The discussions were lively and emotional, something I sorely missed years later when I learned that the debates had stopped. By that time, opinions and frictions had hardened to the point where frank discussions had to be discontinued to preserve some semblance of family harmony.

Here is an anecdote to illustrate something basic about the Israeli character:

We had rented an apartment in the Rehavia quarter of Jerusalem, and a half a block from our place was a neighborhood grocery store.

One day I put Alina in a baby stroller to pick up some groceries. It was a hot day, so I took off her blanket and stowed it next to her.

I had walked but a few steps, when a middle-age woman peered into the baby carriage, clucked her tongue, looked at me disapprovingly and without a word took the blanket and covered Alina.

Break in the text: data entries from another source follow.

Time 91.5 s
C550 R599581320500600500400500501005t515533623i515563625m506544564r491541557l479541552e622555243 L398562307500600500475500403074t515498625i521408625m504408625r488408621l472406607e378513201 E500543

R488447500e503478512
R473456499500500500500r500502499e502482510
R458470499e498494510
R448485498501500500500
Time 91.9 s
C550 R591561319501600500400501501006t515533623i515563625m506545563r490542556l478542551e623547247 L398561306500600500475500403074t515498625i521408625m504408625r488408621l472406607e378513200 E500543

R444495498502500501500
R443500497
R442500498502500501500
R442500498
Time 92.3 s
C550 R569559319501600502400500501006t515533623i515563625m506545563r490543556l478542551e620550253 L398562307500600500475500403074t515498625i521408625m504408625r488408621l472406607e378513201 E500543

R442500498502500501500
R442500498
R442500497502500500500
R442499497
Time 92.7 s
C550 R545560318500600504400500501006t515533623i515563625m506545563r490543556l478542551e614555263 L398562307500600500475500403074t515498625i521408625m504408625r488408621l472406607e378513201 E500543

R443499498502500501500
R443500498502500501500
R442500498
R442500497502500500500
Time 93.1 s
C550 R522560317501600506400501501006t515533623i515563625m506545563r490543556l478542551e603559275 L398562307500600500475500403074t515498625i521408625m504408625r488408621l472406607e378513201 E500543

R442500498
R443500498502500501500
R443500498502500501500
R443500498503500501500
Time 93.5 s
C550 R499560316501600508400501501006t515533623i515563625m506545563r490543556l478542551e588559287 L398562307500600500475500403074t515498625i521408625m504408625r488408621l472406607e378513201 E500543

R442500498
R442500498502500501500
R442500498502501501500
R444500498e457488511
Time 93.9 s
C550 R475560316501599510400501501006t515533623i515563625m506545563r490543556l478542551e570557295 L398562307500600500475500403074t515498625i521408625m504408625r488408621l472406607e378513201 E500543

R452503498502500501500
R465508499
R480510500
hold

I immediately pushed the blanket aside and after a few more steps, another yenta appeared, and went through the same routine. Before I could reach the store, the minidrama was repeated for a third time.

At first, I was furious. What possessed these people, total strangers, to butt their noses into what was purely my business? Then I had a second thought. If I were in Los Angeles and decided to throw my baby in the gutter, it is doubtful that the passing cars would even slow down.

These thoughts led to my first rule on the Israeli personality: In normal times, Israelis can drive you up the wall. But when I’m in trouble and need help, it’s the Israelis I want next to me.

There were a couple of happenings during our stay to spice up the narrative.

Jerusalem was all atwitter because a Hollywood star and film crew were in town to shoot a movie, which was released later in the year under the title, “Exodus.”

Then, toward the end of our stay, Prime Minister David Ben-Gurion rose in the Knesset for an announcement. Adolf Eichmann, the architect of the Holocaust, had been captured in Argentina and brought to Israel for trial.